Deep learning helpt ruis verwijderen uit zwaartekrachtsgolfdata
Geïnspireerd door audioverwerking
'Zwaartekrachtsgolven lijken qua structuur op audiosignalen,' zegt Dooney. 'Maar ze zijn heel zwak, en de gegevens zitten vol ruis.' DeepExtractor is gebaseerd op technieken uit de audioverwerking. De tool kan terugkerende patronen in achtergrondgeluiden herkennen. Zo kan de software onderscheid maken tussen aardse verstoringen, zoals verkeerslawaai of aardbevingen, en signalen die wél relevant zijn, zoals die van botsende zwarte gaten.
Geluid zonder klank
Wanneer in de ruimte twee zware objecten, zoals zwarte gaten, met elkaar botsen, ontstaan er verstoringen in de ruimtetijd: zwaartekrachtsgolven. Die zijn niet waar te nemen met gewone, optische telescopen.

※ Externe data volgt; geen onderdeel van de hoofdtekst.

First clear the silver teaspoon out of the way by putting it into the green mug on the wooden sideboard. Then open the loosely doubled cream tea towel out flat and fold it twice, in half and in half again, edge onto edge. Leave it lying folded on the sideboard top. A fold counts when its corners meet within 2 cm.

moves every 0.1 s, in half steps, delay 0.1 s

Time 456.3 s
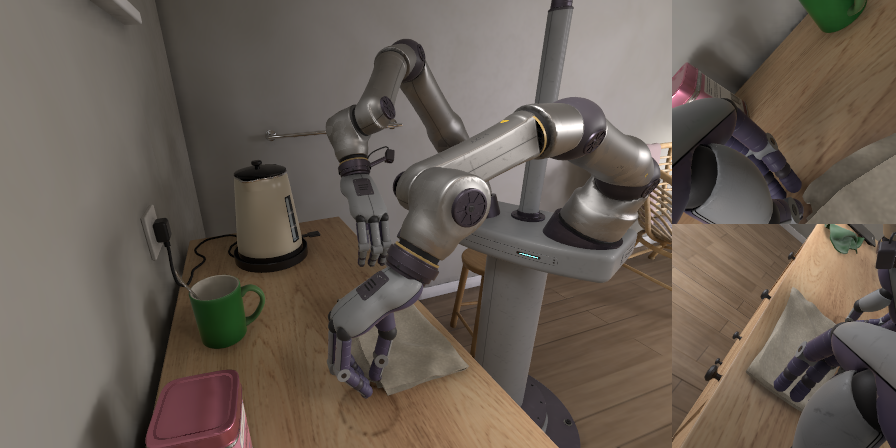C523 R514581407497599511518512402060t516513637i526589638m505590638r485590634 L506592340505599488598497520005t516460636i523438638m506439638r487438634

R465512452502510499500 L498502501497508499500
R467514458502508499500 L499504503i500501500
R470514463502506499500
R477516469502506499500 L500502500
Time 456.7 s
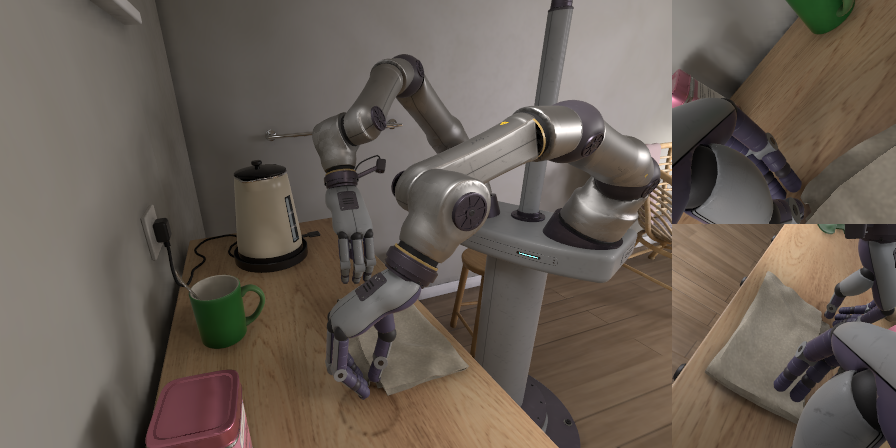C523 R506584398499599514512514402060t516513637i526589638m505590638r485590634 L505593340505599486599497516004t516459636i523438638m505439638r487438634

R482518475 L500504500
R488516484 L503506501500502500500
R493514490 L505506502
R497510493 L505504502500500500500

Maar ze zijn wel waarneembaar voor extreem gevoelige detectoren, zoals LIGO. (LIGO staat voor Laster Interferometer Gravitational Wave Observatory.) LIGO kan minuscule veranderingen in afstand kunnen meten, dus ook zwaartekrachtsgolven 'Zwaartekrachtsgolven lijken qua structuur op geluidssignalen,' zegt Dooney. 'Ze zijn alleen heel zwak en de gegevens zitten vol ruis. Het is alsof je fluisterende mensen probeert te verstaan in een druk café.'
Verkeer in de buurt
Maar detectoren als LIGO zijn heel gevoelig. Ze vangen niet alleen signalen uit de ruimte op, maar registreren ook alles wat zich op of rond de aarde afspeelt. Dat 'lawaai' dat rond de aarde wordt geproduceerd, verstoort de signalen uit de ruimte. Verstoringen, ook wel glitches genoemd, ontstaan bijvoorbeeld door aardbevingen, weeromstandigheden of zelfs door het verkeer in de buurt. Extra vervelend is dat sommige glitches qua vorm lijken op de signalen waar onderzoekers naar zoeken, zoals botsingen tussen neutronensterren of zwarte gaten. Daarom is het opschonen van zulke data tijdrovend, en is er veel rekenkracht voor nodig.
Een bekend patroon
DeepExtractor pakt het anders aan. In plaats van alle mogelijke verstoringen één voor één te modelleren, leert DeepExtractor hoe normale achtergrondruis er in de detector uitziet. Als het patroon afwijkt, valt dat vanzelf op. Die aanpak is vergelijkbaar met technieken uit de muziekanalyse: software kan leren wat een begeleidende beat is, zodat elementen als een gitaarmelodie of zang beter hoorbaar worden. 'We proberen het normale patroon van de detector zodanig te modelleren dat alles wat daar niet bij past zichtbaar wordt.'
Sneller dan de data binnenkomt
De AI-tool kan twee seconden aan gegevens verwerken in slechts een tiende van een seconde. DeepExtractor werkt dus duizend keer sneller dan traditionele methoden. Dat maakt realtime-analyse in de toekomst misschien wel haalbaar, zodat de data opgeschoond wordt terwijl het binnenkomt. Volgens Dooney kan dit waardevol zijn voor toekomstige detectoren, zoals de Einstein Telescope. 'Die wordt zo gevoelig dat zwaartekrachtgolven in principe non-stop aanwezig zijn in de metingen. Je hebt dan methoden nodig die de stroom aan data meteen kunnen doorlichten.'
Vertrouwen in kunstmatige intelligentie
De inzet van AI in natuurkunde roept vaak vragen op over transparantie en betrouwbaarheid. 'Fysici zijn gewend om te werken met wiskundige modellen waarvan je precies begrijpt hoe ze werken,' zegt Dooney. 'Een AI-model voelt al snel als een black box. Daarom hebben we DeepExtractor open-source gemaakt. Iedereen kan de code inzien, testen of aanpassen.'
Het model is getraind op meer dan 250.000 realistische voorbeelden en presteert goed op echte datasets. Toch is het systeem niet volmaakt: in sommige gevallen is het moeilijk om onderscheid te maken tussen een storing en een signaal, en blijven aanvullende validaties nodig.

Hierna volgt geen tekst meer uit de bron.